How to train super resolution DL CNN-model with real MRI high and low resolution image pairs

I’m not a native speaker. There may be some grammar or vocabulary misuse. Sorry about that.

I’m doing a master’s degree and researching on MR human brain image super-resolution with DL model. After surveying SR papers, most of them obtain LR images by down-sampling(bicubic or k-space degrade). So I design a supervised 2D CNN-based model(like EDSR) and try to train my model with simulated MR images pair.
Dataset parameters are shown below.
T1 images,matrix size:HR(352,448,448) LR(352,224,224), resolution(HR):0.5x0.5x0.5, n=35.
31 cases are used for training and validation(9:1) and 4 cases are used for testing.
Besides satisfying result, I also have some questions.
1.Because intensity of MR images is not like gray scale(0~255), its maximum is uncertain. I’m confused about normalization. While training, is it better to normalize each 2D image to (0,1) with their own min and max or with min and max of whole volume? Can I train with the former and test with the latter?

Moreover, my adviser asks me to reconstruct real LR image into its corresponding HR image. So I acquire several real LR & HR image pairs and reconstruct the LR images with model trained with simulated dataset. The result is not satisfying(shown below). It seems that my model learns features that reconstruct simulated LR images well but cause artifacts in real SR images.
SR real image by model trained with simulated dataset
2.Is it really possible to train a model with simulated images pair and reconstruct real MR images? If so, what do I possibly do wrong?
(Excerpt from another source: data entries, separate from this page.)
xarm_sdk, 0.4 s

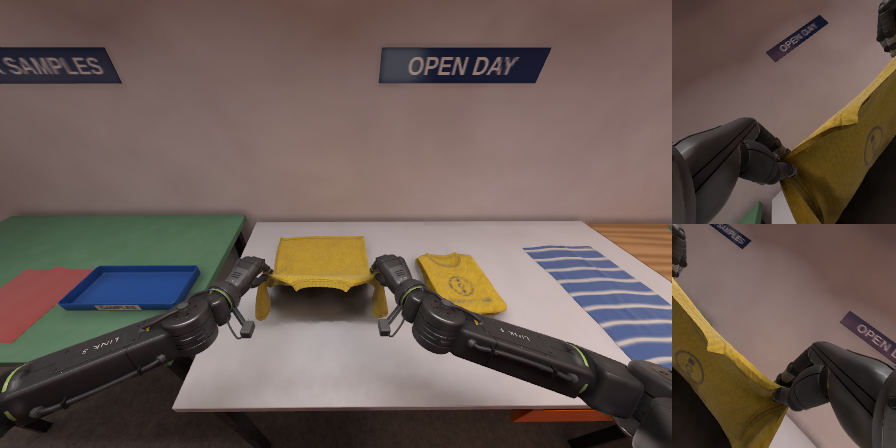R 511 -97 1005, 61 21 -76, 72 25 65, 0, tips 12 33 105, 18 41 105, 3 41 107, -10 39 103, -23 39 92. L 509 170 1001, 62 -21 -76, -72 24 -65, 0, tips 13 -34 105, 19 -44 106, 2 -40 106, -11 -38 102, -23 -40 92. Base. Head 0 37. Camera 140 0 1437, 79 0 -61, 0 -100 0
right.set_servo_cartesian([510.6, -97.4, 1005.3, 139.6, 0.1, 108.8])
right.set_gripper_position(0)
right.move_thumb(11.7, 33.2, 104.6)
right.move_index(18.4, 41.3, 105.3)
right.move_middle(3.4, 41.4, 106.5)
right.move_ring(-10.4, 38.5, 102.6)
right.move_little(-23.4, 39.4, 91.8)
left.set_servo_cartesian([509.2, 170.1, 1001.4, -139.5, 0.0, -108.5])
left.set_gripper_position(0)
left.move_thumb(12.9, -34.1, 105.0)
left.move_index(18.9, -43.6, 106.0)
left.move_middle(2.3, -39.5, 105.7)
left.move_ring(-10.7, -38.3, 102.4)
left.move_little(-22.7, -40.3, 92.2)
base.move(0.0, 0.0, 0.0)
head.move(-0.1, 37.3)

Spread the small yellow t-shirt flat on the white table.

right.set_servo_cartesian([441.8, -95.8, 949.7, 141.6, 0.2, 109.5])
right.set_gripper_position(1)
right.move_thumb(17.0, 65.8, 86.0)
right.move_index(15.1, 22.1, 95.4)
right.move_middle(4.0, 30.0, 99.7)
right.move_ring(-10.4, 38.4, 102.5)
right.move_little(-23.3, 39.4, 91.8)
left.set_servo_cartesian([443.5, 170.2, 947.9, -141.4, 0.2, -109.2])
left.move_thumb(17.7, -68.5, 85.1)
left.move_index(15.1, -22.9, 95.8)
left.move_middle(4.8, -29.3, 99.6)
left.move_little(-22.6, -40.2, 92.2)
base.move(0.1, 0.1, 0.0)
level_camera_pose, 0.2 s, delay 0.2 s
Then I wonder if it reconstructs real LR images better with model trained with real LR&HR image pairs. So I acquire 16 cases with the same parameters of the HR images just mentioned to train my model.
14 are used for training and validation. 2 are used for testing.
In order to coregister LR and HR better, I skull-strip these cases with FreeSurfer before applying them to SPM coregister function. However, I get very blurry result shown below.
SR real image by model trained with real image pair dataset

3.If the answer of Q.2 is negative, it means collecting real dataset is the correct direction. What should i do to improve my model or data? Just collect more data? or there’re some tips that I need to pay attention to?
4.I implement my model with Pytorch and Google Colab. I load data into memory and set pin_memory=true, n_worker=2 to accelerate training process. However, it limits my dataset size because Colab only provides 12G memory. Are there other methods to reduce memory cost or accelerating method?
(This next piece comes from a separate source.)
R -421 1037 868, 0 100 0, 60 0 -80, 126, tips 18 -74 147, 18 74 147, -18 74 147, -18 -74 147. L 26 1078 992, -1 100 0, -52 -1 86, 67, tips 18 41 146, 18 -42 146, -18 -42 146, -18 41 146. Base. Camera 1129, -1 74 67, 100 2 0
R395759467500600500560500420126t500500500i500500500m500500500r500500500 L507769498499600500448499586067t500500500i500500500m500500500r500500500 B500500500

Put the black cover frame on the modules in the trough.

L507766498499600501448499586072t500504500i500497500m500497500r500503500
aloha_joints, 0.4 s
Thanks for reading all my questions. If there’s any thing I didn’t mention that help you to solve my problems, tell me and I’ll update ASAP.
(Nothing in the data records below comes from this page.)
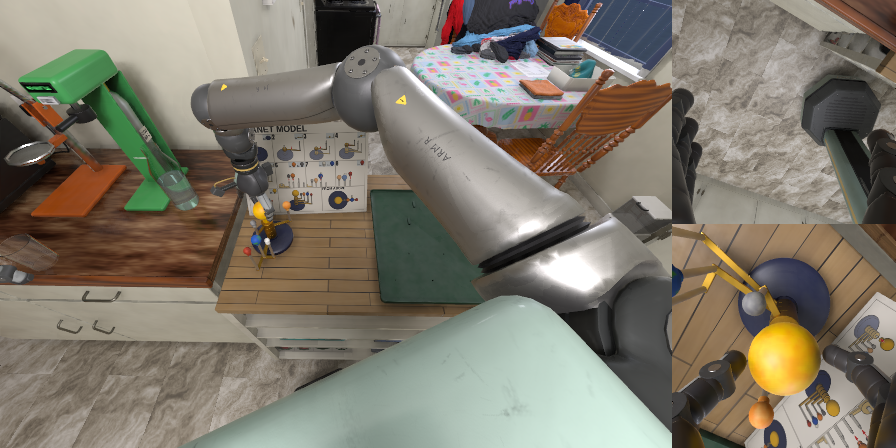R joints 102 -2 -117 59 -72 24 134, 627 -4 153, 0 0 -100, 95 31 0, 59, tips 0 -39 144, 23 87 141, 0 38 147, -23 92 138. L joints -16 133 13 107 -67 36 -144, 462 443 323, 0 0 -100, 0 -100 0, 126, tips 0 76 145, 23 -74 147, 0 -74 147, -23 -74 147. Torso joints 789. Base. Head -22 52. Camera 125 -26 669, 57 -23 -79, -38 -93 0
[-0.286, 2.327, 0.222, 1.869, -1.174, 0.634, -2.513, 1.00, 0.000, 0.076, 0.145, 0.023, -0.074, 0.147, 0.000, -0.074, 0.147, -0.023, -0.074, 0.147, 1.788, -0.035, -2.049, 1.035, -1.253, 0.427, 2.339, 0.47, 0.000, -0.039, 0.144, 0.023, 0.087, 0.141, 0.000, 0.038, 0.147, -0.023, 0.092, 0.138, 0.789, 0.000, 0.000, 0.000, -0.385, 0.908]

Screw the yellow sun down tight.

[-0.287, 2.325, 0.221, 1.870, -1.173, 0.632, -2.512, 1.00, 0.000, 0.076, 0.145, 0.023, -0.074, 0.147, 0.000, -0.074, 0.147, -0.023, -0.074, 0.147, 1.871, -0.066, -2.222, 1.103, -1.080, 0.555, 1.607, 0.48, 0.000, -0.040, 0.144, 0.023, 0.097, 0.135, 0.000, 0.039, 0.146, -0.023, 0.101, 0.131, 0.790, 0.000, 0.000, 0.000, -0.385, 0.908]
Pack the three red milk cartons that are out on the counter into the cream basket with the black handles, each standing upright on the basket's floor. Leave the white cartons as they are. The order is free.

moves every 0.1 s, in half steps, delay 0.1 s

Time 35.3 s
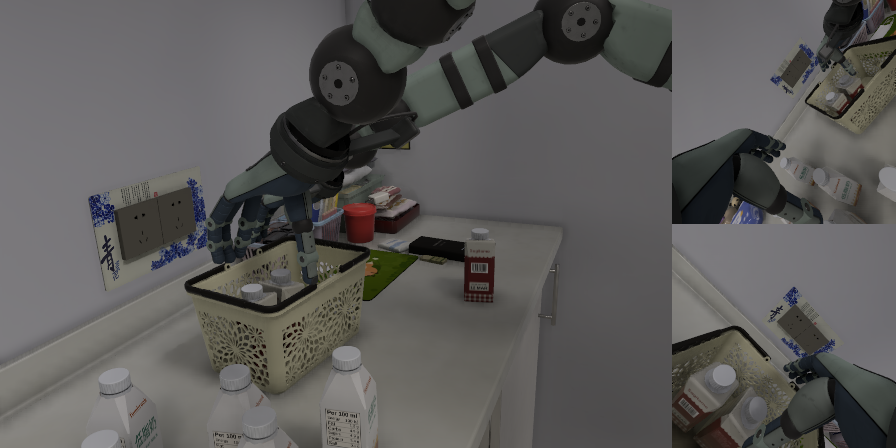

  1. Even if you do not know the minimum and maximum you can try common normalizations like subtracting the mean and dividing by the standard deviation. I’m not sure if the particular type of normalization is important, but you must match the normalization between the training and test set. That means using the mean and variance computed on the training set even if it is not exactly the mean and standard deviation of the test set.

  2. This seems like a tricky problem overall but you might consider adding more data augmentations or noise to your simulated dataset to make your model more robust. Are your simulated images LR simply degraded HR images? You might consider some more sophisticated augmentations from libraries such as albumentations.

  3. If your current amount of real data is small, then data augmentations should help a bit. However, a sanity check you can do at this stage is see if your model can overfit your training data and perfectly reconstruct a small training set.

Thanks for replying. I rotate and filp my data to generate other 7 kinds of data. After I search on albumentations, I see that it provides many kinds of augmentations I don’t familiar with. Is there any method you recommend to apply to my MR dataset?

Also, I recently try to degraded my HR images in frequency domain by cutting off three quarters of high frequency region and get better results than before(guassian blur+bicubic down-sample). I think maybe features of LR images generated this way are more similar to real LR images.

I check if my model overfit my training data by calculating average psnr on my validation data every half of epoch. It saves the model when psnr is higher than the highest psnr before it. And I will lower the learning rate if the average psnr doesn’t get higher for maybe 3 or 5 epoch. Then it early stops training when val psnr doesn’t get higher for maybe 10 epoch. Finally I get the model with best psnr score on validation data. This sounds reasonable to me but I wonder if this is a proper way to manage learning rate and early stop to prevent overfitting.